Generasi Z: Vokal di Media Sosial, Diam di Dunia Kerja
SURABAYA, iNewsSurabaya.id - Ada ironi besar yang menyelimuti Generasi Z. Di dunia maya, mereka adalah generasi paling vokal, paling kritis, dan paling ekspresif. Mereka mampu memicu gerakan sosial hanya lewat utas di X (Twitter) atau video singkat di TikTok. Namun, kefasihan digital ini seolah lenyap seketika saat mereka melangkah masuk ke dunia kerja fisik. Saat diminta mempresentasikan ide di depan direksi atau sekadar berpendapat dalam rapat divisi, banyak anak muda ini mendadak gagap, cemas, atau memilih diam seribu bahasa.
Fenomena ini mengkhawatirkan. Kita sedang melihat generasi yang berisik di layar, namun bisu di kehidupan nyata. Padahal, dalam lanskap dunia kerja modern, kemampuan berbicara di depan umum (public speaking) bukanlah sekadar pemanis CV. Ia adalah mata uang paling berharga untuk mendaki tangga karier.
Tantangan terbesar Gen Z bukanlah kurangnya ide, melainkan kenyamanan berlebihan pada komunikasi berbasis teks. Terbiasa dengan pesan instan yang bisa diedit dan dihapus sebelum dikirim membuat banyak Gen Z kehilangan ketangkasan berpikir spontan. Mereka berlindung di balik email dan chat karena di sana mereka merasa aman dari penghakiman langsung.
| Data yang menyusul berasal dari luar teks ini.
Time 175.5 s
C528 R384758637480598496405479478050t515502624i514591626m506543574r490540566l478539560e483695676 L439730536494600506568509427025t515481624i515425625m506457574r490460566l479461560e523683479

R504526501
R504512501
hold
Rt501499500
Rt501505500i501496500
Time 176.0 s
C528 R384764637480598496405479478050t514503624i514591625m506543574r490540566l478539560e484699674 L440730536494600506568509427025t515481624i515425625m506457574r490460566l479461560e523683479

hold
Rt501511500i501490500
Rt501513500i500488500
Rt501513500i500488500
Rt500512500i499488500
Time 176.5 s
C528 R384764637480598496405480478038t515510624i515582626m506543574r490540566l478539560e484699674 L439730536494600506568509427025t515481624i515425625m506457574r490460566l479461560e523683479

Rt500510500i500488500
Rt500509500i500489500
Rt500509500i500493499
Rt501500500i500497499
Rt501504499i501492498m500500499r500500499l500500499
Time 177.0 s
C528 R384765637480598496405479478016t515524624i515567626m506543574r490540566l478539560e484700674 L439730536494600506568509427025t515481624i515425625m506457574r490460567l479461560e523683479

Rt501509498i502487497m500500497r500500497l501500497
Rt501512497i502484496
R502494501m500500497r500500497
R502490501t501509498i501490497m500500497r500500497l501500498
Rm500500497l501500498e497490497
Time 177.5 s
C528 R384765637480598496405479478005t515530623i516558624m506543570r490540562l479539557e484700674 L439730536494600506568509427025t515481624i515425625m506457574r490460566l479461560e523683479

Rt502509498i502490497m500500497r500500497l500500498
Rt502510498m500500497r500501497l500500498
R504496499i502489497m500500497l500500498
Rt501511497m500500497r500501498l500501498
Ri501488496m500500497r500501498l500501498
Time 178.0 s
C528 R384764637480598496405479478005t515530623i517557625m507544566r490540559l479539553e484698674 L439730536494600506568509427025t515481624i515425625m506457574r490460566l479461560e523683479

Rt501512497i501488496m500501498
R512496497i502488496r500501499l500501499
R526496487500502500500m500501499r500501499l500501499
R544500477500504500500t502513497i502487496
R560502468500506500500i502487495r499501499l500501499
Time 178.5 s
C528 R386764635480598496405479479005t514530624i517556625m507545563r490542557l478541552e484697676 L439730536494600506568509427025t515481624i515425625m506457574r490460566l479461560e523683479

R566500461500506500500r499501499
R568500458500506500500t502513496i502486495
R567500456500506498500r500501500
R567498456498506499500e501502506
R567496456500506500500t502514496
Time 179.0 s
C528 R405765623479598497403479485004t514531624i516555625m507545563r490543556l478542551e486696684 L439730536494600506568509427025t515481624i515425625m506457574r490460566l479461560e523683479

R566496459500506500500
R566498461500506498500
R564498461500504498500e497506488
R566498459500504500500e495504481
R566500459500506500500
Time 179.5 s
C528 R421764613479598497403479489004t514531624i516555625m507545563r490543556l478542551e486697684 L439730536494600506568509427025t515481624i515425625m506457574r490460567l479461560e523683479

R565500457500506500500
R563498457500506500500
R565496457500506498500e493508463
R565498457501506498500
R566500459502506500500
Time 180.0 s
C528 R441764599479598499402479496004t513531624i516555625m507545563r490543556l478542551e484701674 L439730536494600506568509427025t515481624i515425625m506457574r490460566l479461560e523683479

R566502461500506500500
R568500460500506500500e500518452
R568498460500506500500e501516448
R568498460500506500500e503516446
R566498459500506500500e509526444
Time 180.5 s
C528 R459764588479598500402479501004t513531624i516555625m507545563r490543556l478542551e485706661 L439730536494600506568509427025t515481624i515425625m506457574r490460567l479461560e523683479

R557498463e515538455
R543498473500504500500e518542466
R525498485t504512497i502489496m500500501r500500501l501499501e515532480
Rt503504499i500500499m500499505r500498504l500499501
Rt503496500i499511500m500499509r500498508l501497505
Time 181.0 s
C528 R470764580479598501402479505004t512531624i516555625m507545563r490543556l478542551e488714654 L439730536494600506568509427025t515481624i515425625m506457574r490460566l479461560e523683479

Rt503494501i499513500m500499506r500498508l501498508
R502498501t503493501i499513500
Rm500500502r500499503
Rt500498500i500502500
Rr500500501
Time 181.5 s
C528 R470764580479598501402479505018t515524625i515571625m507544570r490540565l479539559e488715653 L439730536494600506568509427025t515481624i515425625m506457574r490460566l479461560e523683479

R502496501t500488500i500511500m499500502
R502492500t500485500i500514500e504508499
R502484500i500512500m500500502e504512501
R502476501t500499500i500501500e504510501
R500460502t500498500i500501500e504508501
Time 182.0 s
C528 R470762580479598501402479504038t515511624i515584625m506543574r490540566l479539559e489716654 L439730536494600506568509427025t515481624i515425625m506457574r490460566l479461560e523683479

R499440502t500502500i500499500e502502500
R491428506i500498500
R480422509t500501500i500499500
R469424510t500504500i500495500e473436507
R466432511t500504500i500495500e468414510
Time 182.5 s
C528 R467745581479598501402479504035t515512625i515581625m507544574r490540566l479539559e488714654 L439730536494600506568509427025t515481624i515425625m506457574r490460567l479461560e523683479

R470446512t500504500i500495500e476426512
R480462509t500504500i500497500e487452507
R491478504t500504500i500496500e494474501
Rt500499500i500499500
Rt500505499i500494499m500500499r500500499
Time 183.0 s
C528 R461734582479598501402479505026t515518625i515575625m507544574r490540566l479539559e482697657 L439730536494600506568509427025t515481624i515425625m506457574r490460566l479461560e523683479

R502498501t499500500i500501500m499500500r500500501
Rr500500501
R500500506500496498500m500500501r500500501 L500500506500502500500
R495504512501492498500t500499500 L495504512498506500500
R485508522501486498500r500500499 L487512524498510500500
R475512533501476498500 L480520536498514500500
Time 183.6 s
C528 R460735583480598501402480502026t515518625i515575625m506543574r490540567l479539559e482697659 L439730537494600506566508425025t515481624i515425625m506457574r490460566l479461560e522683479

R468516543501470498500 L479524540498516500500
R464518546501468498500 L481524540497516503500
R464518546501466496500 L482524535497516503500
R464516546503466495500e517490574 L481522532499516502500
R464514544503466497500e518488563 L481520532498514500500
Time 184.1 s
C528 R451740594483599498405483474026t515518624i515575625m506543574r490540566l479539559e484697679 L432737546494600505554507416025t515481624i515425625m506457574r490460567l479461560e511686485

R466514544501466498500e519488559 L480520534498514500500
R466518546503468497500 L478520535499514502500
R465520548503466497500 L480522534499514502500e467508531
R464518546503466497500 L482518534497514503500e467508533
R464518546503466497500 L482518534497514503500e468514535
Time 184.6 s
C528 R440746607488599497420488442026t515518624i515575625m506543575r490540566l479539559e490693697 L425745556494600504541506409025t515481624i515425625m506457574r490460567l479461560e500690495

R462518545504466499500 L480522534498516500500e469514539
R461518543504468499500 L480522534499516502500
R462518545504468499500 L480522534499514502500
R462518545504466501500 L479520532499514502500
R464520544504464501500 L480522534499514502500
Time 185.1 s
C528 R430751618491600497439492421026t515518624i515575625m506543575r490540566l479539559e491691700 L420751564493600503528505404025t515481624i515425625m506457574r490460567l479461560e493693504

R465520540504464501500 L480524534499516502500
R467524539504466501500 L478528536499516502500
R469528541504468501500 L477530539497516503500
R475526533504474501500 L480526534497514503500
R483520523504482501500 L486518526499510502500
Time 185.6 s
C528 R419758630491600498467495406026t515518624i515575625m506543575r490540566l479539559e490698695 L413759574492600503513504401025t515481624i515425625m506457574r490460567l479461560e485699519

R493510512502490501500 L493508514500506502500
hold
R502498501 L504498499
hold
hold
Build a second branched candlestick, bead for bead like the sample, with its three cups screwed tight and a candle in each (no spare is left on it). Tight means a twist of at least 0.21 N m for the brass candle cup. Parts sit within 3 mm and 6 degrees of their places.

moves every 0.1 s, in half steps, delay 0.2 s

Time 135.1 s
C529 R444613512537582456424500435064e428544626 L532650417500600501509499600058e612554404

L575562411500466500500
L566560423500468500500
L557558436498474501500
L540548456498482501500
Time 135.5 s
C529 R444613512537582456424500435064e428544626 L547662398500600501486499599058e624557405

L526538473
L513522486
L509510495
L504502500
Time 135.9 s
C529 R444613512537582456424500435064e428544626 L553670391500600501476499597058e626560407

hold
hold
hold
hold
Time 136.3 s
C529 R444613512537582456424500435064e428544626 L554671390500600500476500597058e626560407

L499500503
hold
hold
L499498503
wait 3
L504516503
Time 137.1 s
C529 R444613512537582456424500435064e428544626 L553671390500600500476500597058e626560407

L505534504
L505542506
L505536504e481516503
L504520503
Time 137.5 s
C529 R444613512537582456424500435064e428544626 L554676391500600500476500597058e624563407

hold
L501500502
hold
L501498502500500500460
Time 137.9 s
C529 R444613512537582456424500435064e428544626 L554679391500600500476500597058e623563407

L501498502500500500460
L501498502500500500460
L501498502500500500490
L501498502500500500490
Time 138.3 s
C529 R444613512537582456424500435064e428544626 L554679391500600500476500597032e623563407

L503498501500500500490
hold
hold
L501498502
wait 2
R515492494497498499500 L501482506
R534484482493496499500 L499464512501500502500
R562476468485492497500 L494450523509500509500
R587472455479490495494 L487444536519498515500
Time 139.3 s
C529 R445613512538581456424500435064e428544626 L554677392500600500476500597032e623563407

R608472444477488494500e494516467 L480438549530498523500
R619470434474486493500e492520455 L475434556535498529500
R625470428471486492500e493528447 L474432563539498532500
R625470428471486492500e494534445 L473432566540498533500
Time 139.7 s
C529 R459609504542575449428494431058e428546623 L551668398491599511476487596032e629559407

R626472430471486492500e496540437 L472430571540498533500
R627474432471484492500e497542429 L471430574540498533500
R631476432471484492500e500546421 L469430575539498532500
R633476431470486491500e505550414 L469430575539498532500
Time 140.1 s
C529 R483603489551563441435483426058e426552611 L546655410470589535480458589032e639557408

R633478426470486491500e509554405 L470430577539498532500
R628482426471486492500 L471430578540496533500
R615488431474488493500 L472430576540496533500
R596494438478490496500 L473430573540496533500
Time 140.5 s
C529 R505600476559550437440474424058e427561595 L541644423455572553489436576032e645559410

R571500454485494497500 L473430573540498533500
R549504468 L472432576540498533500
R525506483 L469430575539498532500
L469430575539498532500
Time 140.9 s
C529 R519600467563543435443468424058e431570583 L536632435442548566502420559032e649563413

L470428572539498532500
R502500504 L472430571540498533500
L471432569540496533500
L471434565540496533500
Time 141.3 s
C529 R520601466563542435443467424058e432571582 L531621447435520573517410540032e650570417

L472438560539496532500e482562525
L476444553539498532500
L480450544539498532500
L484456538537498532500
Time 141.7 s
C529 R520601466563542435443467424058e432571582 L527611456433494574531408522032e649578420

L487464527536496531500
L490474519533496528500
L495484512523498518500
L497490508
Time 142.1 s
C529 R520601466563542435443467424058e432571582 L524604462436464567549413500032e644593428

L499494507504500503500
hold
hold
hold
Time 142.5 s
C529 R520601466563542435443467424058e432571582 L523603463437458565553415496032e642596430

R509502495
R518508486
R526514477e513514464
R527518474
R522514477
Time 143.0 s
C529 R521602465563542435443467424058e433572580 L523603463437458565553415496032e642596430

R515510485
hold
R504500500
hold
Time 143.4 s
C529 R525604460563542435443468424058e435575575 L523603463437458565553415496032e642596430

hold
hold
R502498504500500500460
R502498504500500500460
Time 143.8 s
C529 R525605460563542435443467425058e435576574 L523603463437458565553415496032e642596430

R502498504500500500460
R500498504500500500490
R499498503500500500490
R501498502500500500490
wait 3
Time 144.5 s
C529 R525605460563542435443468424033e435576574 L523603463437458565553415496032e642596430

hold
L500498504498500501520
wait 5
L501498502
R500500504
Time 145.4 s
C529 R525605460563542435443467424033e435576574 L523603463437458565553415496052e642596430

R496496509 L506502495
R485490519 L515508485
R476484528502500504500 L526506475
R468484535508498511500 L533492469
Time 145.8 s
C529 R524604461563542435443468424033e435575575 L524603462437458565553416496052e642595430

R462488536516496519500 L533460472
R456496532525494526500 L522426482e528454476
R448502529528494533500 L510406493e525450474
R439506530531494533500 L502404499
Namun, realitas bisnis tidak bekerja demikian. Negosiasi alot dengan klien, meyakinkan investor, atau memimpin tim dalam krisis tidak bisa dilakukan lewat stiker WhatsApp. Dunia profesional menuntut kehadiran, intonasi, kontak mata, dan kemampuan persuasi verbal yang solid. Gen Z yang menolak mengasah kemampuan bicaranya akan terjebak menjadi pekerja di balik layar, mereka yang mengerjakan hal teknis, sementara kredit dan promosi diambil oleh mereka yang berani menyuarakan hasil kerjanya.